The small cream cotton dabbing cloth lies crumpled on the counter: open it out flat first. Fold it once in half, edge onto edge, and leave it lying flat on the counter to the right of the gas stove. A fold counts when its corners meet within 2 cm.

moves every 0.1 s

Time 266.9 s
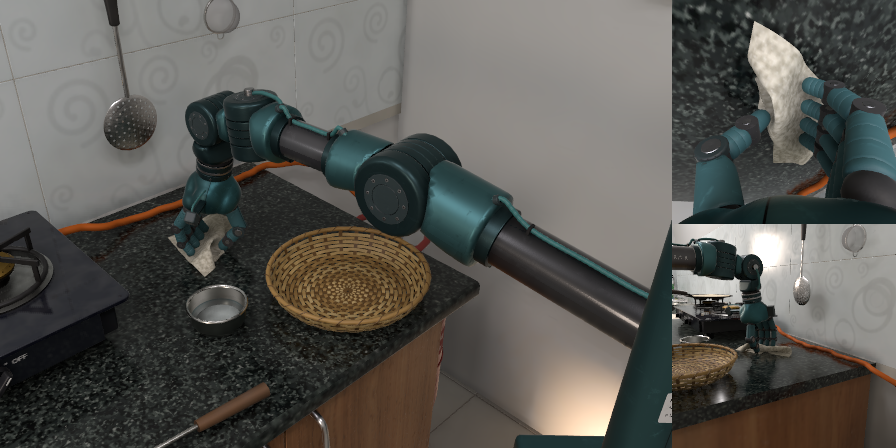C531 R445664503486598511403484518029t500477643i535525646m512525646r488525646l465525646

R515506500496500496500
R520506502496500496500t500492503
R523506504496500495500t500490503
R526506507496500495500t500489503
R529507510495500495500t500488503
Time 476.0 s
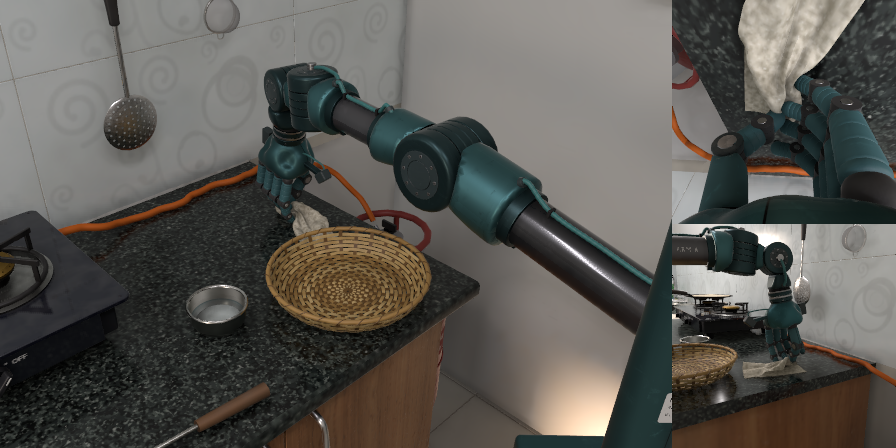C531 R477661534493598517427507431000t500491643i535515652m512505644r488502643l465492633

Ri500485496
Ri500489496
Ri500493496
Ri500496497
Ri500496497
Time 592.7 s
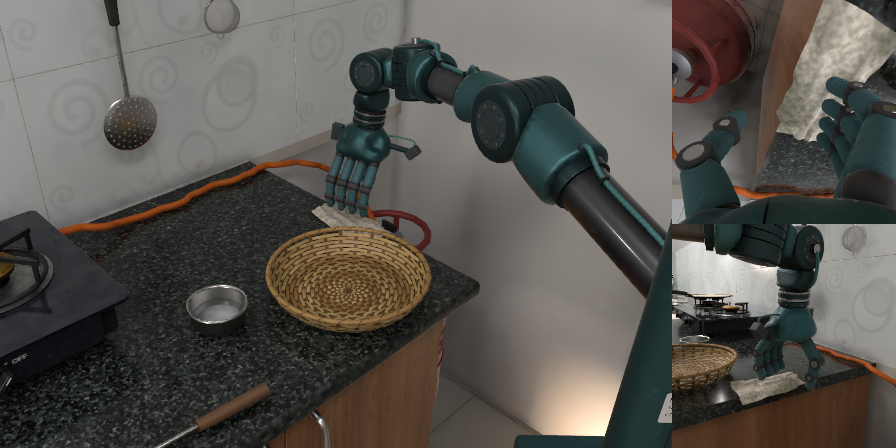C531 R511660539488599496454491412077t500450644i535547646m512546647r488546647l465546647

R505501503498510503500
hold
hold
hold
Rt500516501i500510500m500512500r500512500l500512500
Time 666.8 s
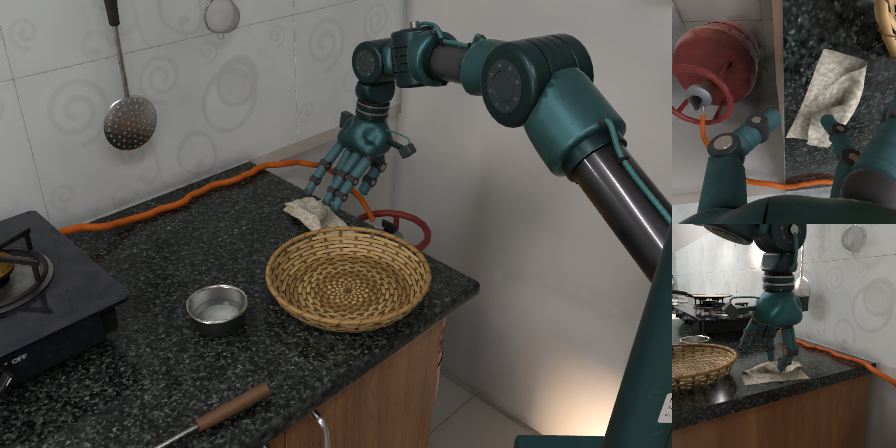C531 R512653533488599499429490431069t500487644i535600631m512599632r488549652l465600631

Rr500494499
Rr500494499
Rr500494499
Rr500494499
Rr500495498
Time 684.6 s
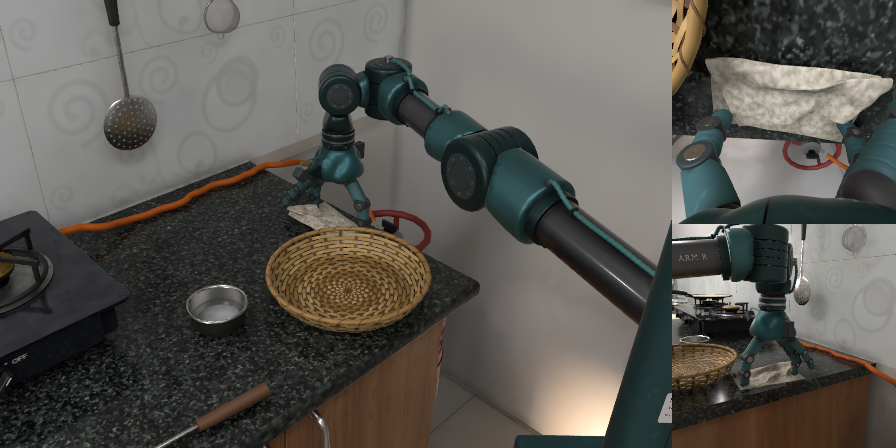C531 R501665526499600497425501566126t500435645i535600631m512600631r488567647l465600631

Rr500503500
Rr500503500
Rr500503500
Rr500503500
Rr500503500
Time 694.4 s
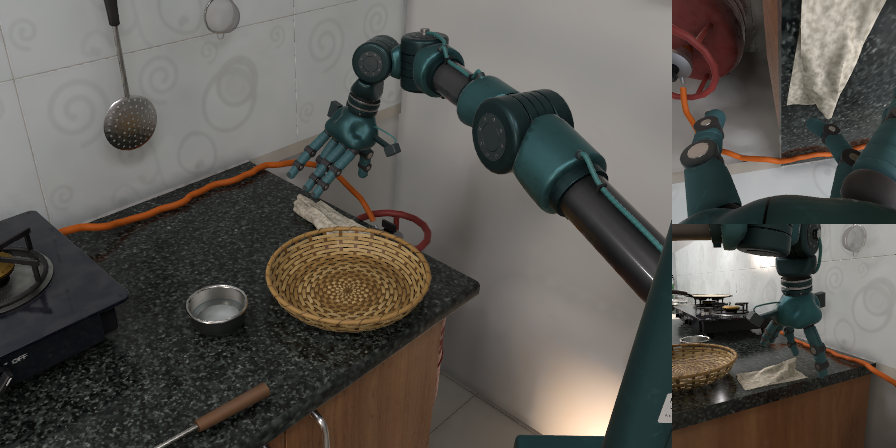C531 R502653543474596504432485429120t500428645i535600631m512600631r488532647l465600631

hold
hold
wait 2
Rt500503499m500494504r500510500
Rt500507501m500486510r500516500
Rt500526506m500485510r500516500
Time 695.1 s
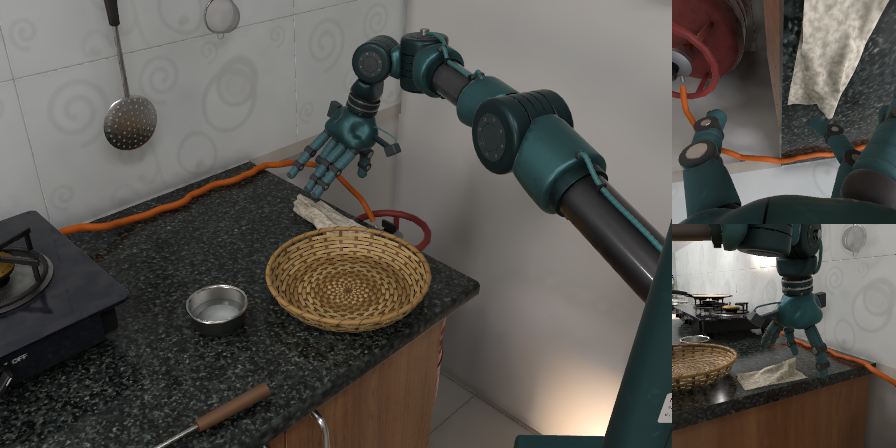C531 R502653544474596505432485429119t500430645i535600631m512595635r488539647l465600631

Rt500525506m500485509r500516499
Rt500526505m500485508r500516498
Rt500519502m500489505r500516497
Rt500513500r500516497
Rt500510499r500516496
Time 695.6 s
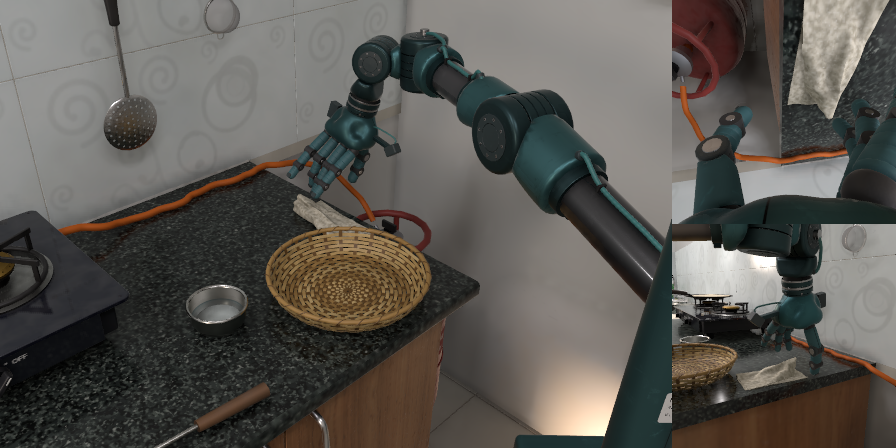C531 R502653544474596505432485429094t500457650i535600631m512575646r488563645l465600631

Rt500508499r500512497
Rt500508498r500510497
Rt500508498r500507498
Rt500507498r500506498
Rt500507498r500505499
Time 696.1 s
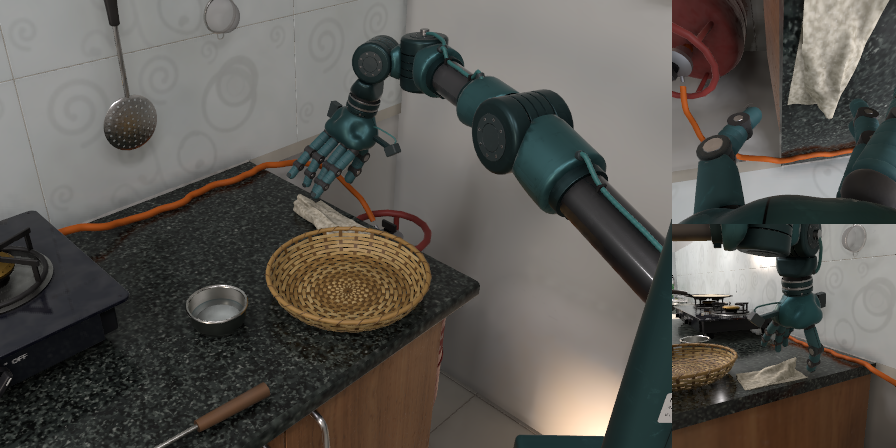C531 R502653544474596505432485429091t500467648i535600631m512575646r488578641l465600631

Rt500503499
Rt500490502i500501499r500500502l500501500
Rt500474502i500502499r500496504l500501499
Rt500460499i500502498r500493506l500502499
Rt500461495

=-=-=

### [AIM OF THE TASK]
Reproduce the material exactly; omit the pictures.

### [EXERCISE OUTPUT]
The small cream cotton dabbing cloth lies crumpled on the counter: open it out flat first. Fold it once in half, edge onto edge, and leave it lying flat on the counter to the right of the gas stove. A fold counts when its corners meet within 2 cm.

moves every 0.1 s

Time 266.9 s
C531 R445664503486598511403484518029t500477643i535525646m512525646r488525646l465525646

R515506500496500496500
R520506502496500496500t500492503
R523506504496500495500t500490503
R526506507496500495500t500489503
R529507510495500495500t500488503
Time 476.0 s
C531 R477661534493598517427507431000t500491643i535515652m512505644r488502643l465492633

Ri500485496
Ri500489496
Ri500493496
Ri500496497
Ri500496497
Time 592.7 s
C531 R511660539488599496454491412077t500450644i535547646m512546647r488546647l465546647

R505501503498510503500
hold
hold
hold
Rt500516501i500510500m500512500r500512500l500512500
Time 666.8 s
C531 R512653533488599499429490431069t500487644i535600631m512599632r488549652l465600631

Rr500494499
Rr500494499
Rr500494499
Rr500494499
Rr500495498
Time 684.6 s
C531 R501665526499600497425501566126t500435645i535600631m512600631r488567647l465600631

Rr500503500
Rr500503500
Rr500503500
Rr500503500
Rr500503500
Time 694.4 s
C531 R502653543474596504432485429120t500428645i535600631m512600631r488532647l465600631

hold
hold
wait 2
Rt500503499m500494504r500510500
Rt500507501m500486510r500516500
Rt500526506m500485510r500516500
Time 695.1 s
C531 R502653544474596505432485429119t500430645i535600631m512595635r488539647l465600631

Rt500525506m500485509r500516499
Rt500526505m500485508r500516498
Rt500519502m500489505r500516497
Rt500513500r500516497
Rt500510499r500516496
Time 695.6 s
C531 R502653544474596505432485429094t500457650i535600631m512575646r488563645l465600631

Rt500508499r500512497
Rt500508498r500510497
Rt500508498r500507498
Rt500507498r500506498
Rt500507498r500505499
Time 696.1 s
C531 R502653544474596505432485429091t500467648i535600631m512575646r488578641l465600631

Rt500503499
Rt500490502i500501499r500500502l500501500
Rt500474502i500502499r500496504l500501499
Rt500460499i500502498r500493506l500502499
Rt500461495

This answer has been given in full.